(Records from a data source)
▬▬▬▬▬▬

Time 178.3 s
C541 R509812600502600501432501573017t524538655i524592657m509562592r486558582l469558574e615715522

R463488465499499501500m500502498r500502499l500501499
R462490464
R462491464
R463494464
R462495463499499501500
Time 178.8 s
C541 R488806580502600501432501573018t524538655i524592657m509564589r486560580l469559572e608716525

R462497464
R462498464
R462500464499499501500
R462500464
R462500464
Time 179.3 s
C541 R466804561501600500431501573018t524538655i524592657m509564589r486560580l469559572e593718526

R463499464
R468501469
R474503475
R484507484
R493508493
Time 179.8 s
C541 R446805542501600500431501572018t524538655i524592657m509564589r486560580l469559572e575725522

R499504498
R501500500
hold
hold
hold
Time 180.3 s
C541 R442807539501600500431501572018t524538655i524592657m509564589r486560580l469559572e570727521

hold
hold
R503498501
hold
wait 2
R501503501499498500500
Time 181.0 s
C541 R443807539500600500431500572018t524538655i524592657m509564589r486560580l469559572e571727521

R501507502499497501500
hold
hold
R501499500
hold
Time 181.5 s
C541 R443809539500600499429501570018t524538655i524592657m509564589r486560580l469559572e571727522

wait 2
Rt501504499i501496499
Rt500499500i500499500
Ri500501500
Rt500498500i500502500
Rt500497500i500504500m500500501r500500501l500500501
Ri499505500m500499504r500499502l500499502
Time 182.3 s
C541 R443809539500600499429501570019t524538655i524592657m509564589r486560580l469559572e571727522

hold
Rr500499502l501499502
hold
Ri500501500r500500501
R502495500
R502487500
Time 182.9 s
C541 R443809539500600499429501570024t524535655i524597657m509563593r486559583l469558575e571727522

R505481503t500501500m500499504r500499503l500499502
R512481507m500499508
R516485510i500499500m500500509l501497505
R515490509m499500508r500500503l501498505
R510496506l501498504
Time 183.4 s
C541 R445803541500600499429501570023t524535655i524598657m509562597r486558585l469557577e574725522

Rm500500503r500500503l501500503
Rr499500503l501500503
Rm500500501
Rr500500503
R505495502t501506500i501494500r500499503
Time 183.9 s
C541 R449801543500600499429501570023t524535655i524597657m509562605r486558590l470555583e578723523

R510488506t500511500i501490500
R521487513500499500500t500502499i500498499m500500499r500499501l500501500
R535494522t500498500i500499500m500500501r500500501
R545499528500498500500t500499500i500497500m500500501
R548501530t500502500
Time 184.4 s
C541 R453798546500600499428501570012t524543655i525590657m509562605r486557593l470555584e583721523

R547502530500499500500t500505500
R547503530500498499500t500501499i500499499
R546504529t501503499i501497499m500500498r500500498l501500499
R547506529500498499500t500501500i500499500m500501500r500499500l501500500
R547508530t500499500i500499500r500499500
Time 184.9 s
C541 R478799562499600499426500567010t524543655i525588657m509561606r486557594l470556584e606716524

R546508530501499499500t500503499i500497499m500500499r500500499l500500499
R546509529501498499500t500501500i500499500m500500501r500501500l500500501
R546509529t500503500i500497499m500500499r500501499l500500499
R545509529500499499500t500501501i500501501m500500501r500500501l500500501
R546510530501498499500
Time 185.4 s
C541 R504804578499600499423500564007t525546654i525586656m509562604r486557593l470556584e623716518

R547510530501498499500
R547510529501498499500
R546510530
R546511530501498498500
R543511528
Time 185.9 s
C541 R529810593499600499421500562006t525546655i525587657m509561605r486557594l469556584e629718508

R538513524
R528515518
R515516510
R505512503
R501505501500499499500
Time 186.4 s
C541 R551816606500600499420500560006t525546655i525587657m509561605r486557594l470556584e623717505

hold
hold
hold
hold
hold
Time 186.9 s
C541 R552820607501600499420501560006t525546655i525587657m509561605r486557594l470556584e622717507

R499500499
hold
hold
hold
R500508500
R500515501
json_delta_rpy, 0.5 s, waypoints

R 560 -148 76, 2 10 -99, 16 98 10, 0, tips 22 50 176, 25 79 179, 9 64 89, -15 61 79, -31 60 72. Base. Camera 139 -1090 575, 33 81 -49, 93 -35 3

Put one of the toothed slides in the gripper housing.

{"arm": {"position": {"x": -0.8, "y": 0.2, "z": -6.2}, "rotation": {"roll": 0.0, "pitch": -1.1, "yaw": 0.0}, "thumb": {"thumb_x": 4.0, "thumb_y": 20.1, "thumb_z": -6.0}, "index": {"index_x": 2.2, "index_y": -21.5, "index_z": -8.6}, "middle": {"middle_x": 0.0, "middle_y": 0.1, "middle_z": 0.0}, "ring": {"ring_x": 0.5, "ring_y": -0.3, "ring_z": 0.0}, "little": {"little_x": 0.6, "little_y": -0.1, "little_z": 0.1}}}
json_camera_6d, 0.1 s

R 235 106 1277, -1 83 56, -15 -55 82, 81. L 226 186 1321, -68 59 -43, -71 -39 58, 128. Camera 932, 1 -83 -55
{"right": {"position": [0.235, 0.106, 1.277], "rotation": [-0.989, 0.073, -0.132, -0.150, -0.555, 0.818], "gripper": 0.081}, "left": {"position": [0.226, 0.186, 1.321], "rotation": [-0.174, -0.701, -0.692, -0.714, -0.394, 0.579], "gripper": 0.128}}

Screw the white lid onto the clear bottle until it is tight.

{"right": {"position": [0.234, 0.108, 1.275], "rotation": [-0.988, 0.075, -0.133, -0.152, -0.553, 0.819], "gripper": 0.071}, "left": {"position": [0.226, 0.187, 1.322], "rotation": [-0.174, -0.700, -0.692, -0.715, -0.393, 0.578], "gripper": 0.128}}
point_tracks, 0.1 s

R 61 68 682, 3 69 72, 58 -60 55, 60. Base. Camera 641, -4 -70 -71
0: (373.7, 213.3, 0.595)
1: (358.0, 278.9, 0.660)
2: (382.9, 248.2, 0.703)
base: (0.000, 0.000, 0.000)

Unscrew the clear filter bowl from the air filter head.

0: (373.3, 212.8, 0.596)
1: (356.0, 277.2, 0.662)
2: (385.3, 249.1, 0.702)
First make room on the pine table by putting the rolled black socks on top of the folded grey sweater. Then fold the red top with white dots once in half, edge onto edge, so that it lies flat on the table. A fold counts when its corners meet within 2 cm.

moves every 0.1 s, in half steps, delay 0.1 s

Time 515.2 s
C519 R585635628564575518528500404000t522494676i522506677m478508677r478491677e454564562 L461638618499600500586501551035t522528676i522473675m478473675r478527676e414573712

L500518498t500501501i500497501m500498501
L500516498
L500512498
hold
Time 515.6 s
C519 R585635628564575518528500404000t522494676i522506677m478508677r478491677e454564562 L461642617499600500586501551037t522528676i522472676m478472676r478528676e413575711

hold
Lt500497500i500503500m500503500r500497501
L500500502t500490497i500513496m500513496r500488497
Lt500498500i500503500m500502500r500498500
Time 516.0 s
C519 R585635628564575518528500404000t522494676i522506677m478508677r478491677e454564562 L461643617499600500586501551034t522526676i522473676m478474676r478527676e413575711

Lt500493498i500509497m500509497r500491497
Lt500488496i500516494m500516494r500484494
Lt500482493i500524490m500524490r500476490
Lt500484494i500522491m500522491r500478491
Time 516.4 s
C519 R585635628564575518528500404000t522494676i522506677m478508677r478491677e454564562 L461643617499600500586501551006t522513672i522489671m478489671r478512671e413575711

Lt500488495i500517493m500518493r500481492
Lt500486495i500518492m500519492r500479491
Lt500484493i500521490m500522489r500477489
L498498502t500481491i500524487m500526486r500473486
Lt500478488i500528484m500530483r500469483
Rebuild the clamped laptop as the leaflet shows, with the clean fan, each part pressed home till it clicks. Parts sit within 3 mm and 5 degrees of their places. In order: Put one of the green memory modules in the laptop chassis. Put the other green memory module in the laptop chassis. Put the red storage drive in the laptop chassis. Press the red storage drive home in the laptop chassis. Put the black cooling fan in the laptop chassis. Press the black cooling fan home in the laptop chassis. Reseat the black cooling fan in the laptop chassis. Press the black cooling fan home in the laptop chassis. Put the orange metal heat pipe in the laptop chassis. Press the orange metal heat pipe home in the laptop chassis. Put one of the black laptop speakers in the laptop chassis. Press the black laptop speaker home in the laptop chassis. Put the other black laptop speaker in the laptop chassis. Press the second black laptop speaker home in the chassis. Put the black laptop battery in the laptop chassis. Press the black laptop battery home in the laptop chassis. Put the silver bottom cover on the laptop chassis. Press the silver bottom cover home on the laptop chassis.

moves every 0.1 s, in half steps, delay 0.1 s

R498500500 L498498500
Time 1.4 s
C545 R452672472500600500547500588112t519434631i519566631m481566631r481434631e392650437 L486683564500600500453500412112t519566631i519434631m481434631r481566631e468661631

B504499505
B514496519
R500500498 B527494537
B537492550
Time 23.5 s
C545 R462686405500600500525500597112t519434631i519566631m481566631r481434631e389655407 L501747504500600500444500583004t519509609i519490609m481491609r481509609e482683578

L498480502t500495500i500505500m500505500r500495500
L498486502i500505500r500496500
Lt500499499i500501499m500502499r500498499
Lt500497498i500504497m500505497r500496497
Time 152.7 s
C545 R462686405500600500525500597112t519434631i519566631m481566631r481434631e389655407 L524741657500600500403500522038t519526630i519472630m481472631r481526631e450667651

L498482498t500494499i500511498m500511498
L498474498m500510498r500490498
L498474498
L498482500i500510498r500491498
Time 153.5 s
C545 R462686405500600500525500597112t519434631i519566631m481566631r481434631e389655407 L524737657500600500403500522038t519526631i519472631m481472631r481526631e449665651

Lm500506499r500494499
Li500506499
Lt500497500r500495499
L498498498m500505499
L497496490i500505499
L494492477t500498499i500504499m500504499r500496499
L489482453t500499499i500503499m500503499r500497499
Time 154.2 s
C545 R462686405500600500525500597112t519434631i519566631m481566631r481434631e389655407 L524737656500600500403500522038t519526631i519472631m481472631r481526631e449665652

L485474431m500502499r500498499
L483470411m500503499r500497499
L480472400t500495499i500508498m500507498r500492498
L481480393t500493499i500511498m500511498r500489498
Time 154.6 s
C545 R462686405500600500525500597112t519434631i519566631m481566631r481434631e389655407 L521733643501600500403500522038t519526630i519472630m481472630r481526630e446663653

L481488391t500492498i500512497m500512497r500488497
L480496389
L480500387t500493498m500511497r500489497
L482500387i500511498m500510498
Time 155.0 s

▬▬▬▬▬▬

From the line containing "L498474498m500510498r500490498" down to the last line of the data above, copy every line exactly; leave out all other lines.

L498474498m500510498r500490498
L498474498
L498482500i500510498r500491498
Time 153.5 s
C545 R462686405500600500525500597112t519434631i519566631m481566631r481434631e389655407 L524737657500600500403500522038t519526631i519472631m481472631r481526631e449665651

Lm500506499r500494499
Li500506499
Lt500497500r500495499
L498498498m500505499
L497496490i500505499
L494492477t500498499i500504499m500504499r500496499
L489482453t500499499i500503499m500503499r500497499
Time 154.2 s
C545 R462686405500600500525500597112t519434631i519566631m481566631r481434631e389655407 L524737656500600500403500522038t519526631i519472631m481472631r481526631e449665652

L485474431m500502499r500498499
L483470411m500503499r500497499
L480472400t500495499i500508498m500507498r500492498
L481480393t500493499i500511498m500511498r500489498
Time 154.6 s
C545 R462686405500600500525500597112t519434631i519566631m481566631r481434631e389655407 L521733643501600500403500522038t519526630i519472630m481472630r481526630e446663653

L481488391t500492498i500512497m500512497r500488497
L480496389
L480500387t500493498m500511497r500489497
L482500387i500511498m500510498
Time 155.0 s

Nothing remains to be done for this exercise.